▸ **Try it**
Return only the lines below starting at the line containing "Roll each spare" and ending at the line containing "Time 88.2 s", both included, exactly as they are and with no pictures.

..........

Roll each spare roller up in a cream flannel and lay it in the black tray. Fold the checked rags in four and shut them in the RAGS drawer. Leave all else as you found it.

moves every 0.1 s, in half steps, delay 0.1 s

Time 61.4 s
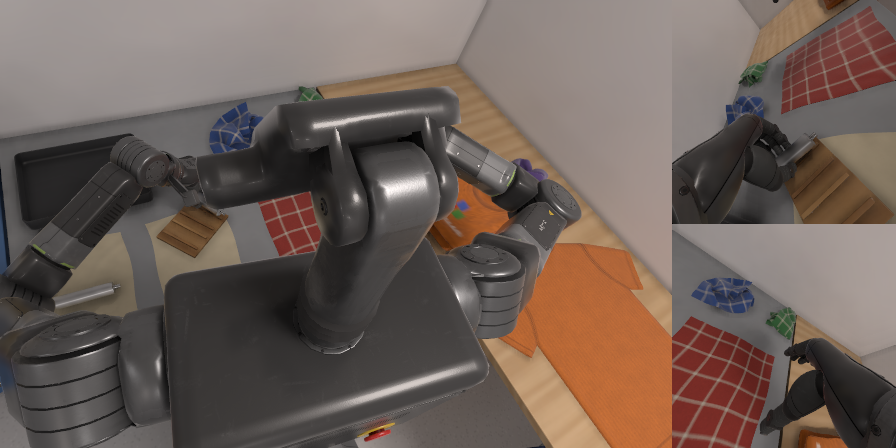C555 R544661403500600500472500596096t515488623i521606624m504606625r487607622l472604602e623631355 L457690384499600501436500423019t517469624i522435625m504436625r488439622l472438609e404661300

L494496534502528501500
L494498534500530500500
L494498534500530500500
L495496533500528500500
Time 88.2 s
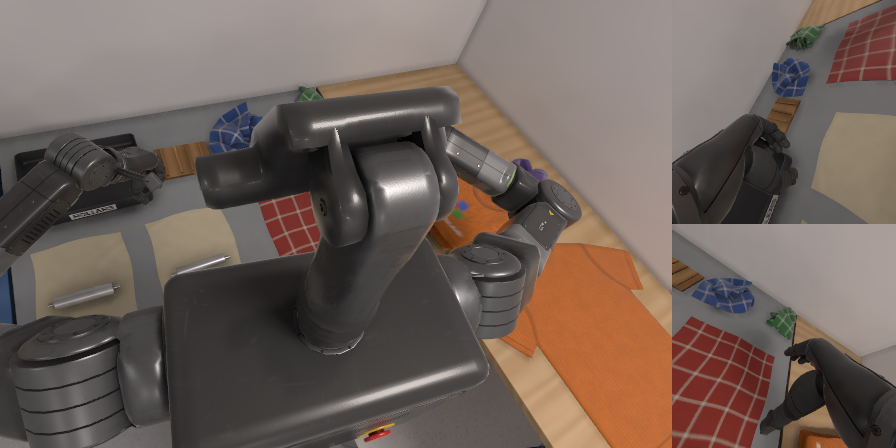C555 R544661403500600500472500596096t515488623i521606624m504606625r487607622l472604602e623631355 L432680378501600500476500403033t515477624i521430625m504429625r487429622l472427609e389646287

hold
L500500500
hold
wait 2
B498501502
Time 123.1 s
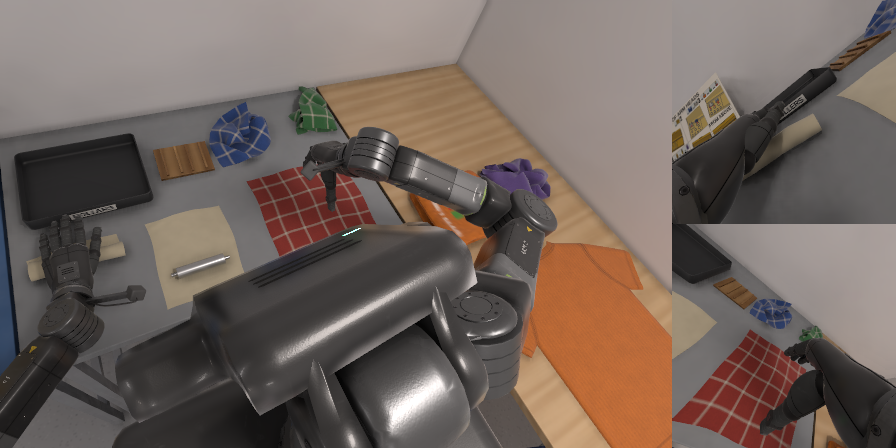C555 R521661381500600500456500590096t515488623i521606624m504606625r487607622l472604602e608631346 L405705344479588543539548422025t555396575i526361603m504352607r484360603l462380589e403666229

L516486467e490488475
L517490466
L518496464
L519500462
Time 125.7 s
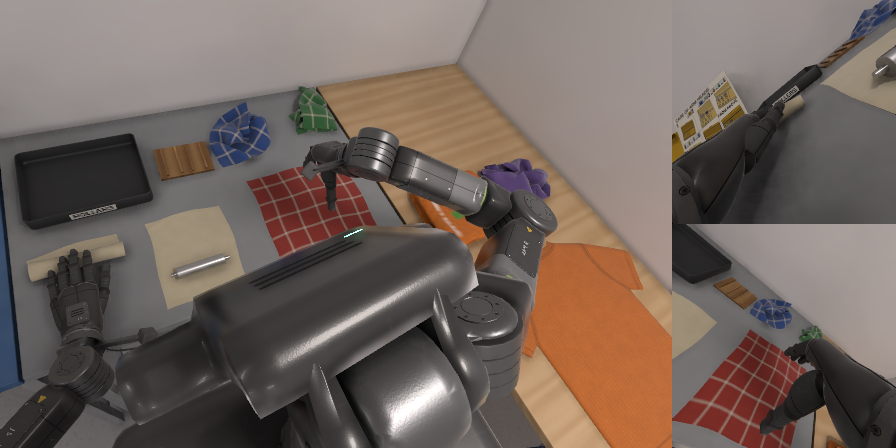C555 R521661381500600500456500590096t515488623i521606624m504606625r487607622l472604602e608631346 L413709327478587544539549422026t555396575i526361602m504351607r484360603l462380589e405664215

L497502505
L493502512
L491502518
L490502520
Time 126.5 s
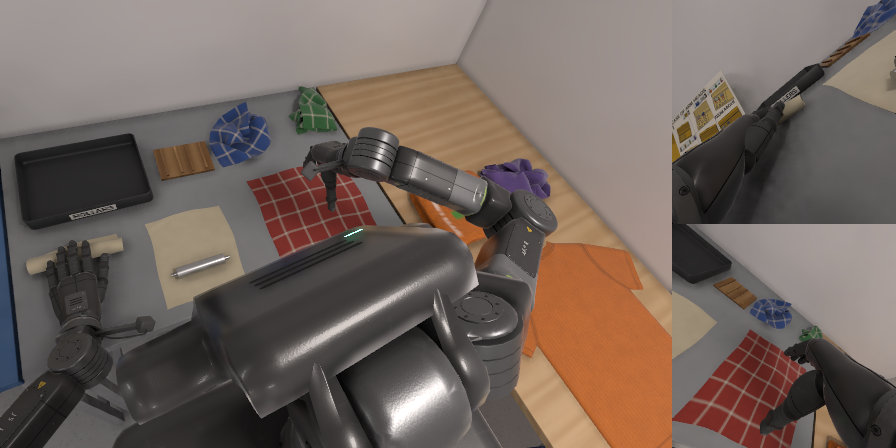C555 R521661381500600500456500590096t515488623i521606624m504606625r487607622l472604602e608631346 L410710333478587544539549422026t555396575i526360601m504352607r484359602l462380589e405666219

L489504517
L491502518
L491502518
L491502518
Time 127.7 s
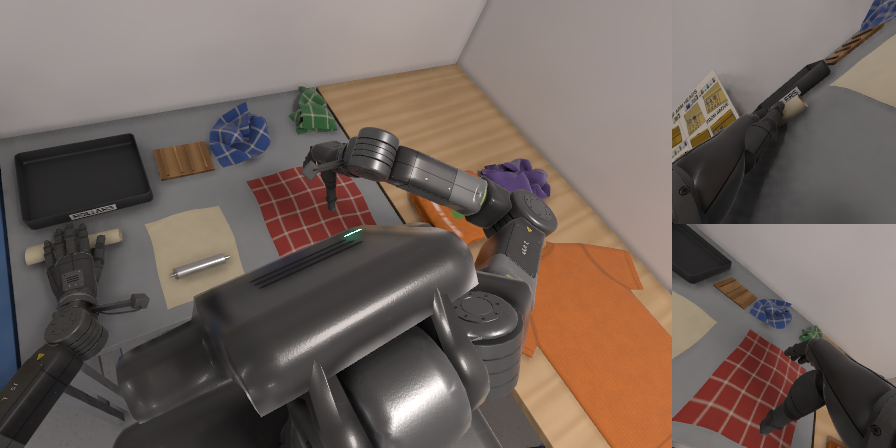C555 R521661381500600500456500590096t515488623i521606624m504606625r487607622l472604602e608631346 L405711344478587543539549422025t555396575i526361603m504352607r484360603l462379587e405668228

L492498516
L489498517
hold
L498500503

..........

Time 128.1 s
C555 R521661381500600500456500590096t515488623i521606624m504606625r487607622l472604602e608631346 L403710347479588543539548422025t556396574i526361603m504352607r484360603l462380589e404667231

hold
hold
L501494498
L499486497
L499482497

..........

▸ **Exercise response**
Roll each spare roller up in a cream flannel and lay it in the black tray. Fold the checked rags in four and shut them in the RAGS drawer. Leave all else as you found it.

moves every 0.1 s, in half steps, delay 0.1 s

Time 61.4 s
C555 R544661403500600500472500596096t515488623i521606624m504606625r487607622l472604602e623631355 L457690384499600501436500423019t517469624i522435625m504436625r488439622l472438609e404661300

L494496534502528501500
L494498534500530500500
L494498534500530500500
L495496533500528500500
Time 88.2 s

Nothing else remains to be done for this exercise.